Netperf (2.7.0)– Netperf is a benchmark that can be used to measure the performance of many different types of networking. It provides tests for both unidirectional throughput, and end-to-end latency.

open64 (4.5.2.1)– Open64 has been well-recognized as an industrial-strength production compiler. It is the final result of research contributions from a number of compiler groups around the world. Formerly known as Pro64, Open64 was initially created by SGI from SGI’s MIPSPro compiler, and licensed under the GNU Public License (GPL v2).

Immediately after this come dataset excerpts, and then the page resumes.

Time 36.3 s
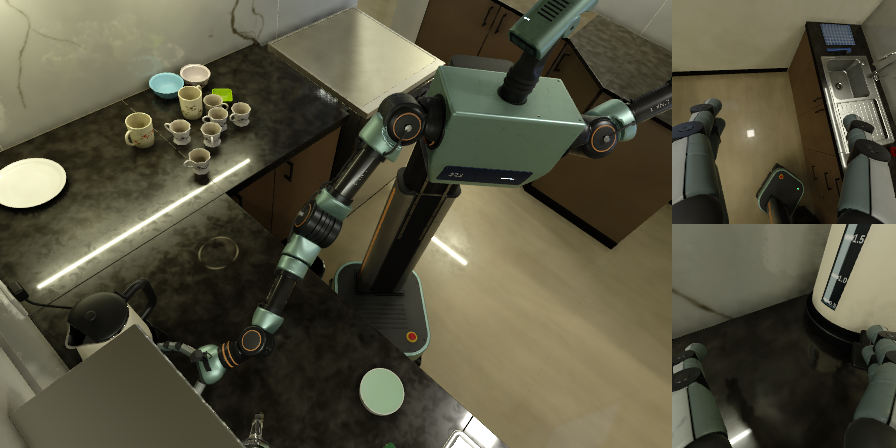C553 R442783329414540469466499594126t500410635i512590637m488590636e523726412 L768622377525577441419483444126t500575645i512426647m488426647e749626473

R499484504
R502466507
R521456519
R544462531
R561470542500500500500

opencv(3.30)– OpenCV (Open Source Computer Vision Library) is an open source computer vision and machine learning software library

openmpi(1.10.1)– The Open MPI Project is an open source MPI-2 implementation that is developed and maintained by a consortium of academic, research, and industry partners. Open MPI is therefore able to combine the expertise, technologies, and resources from all across the High Performance Computing community in order to build the best MPI library available. Open MPI offers advantages for system and software vendors, application developers and computer science researchers.

Pgi (17.3)– PGI® Workstation: PGI’s suite of compilers and toolsPGI Workstation™ is PGI’s single-user scientific and engineering compilers and tools product.

pycharm (2017.2.3)– PyCharm is an integrated development environment used in computer programming, specifically for the Python language.

python (2.7, 3)– Python is a remarkably powerful dynamic programming language that is used in a wide variety of application domains. Python is often compared to Tcl, Perl, Ruby, Scheme or Java.

sbt (1.0.1)– sbt is a build tool for Scala, Java, and more.

sge (2011.11p1)– The Sun Grid Engine queuing system is useful when you have a lot of tasks to execute and want to distribute the tasks over a cluster of machines.

Singularity (2.6.0)– Singularity is a container platform focused on supporting "Mobility of Compute". Mobility of Compute encapsulates the development to compute model where developers can work in an environment of their choosing and creation, and when the developer needs additional compute resources, this environment can easily be copied and executed on other platforms. Additionally, as the primary use case for Singularity is targeted towards computational portability. Many of the barriers to entry of other container solutions do not apply to Singularity, making it an ideal solution for users (both computational and non-computational) and HPC centers.

slurm (16.05.8)– The Slurm Workload Manager, or Slurm, is a free and open-source job scheduler for Linux and Unix-like kernels, used by many of the world's supercomputers and computer clusters.

tensorflow (1.3)– TensorFlow is an open-source machine learning library for research and production.

Torque (6.0.2)– The Terascale Open-source Resource and QUEue Manager (TORQUE) is a distributed resource manager providing control over batch jobs and distributed compute nodes

TSN (2017)– a novel framework for video-based action recognition. which is based on the idea of long-range temporal structure modeling. It combines a sparse temporal sampling strategy and video-level supervision to enable efficient and effective learning using the whole action video.

General Sciences

cloudy (c17)– Cloudy is a spectral synthesis code designed to simulate conditions in interstellar matter under a broad range of conditions.

gflow (1.7)– GFLOW is a highly efficient stepwise groundwater flow modeling system developed by Haitjema Software. It models steady state flow in a single heterogeneous aquifer using the Dupuit-Forchheimer assumption.

SNANA (10_60d)– SNANA contains a light curve fitter and simulation that can be applied to any supernova (SN) model and to any data set.

wrf (3.9.1)– WRF is a state-of-the-art atmospheric modeling system designed for both meteorological research and numerical weather prediction. It offers a host of options for atmospheric processes and can run on a variety of computing platforms.